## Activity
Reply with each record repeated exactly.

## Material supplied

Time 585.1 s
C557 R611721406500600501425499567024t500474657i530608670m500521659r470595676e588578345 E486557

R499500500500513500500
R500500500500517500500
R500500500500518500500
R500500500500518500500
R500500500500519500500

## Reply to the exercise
Time 585.1 s
C557 R611721406500600501425499567024t500474657i530608670m500521659r470595676e588578345 E486557

R499500500500513500500
R500500500500517500500
R500500500500518500500
R500500500500518500500
R500500500500519500500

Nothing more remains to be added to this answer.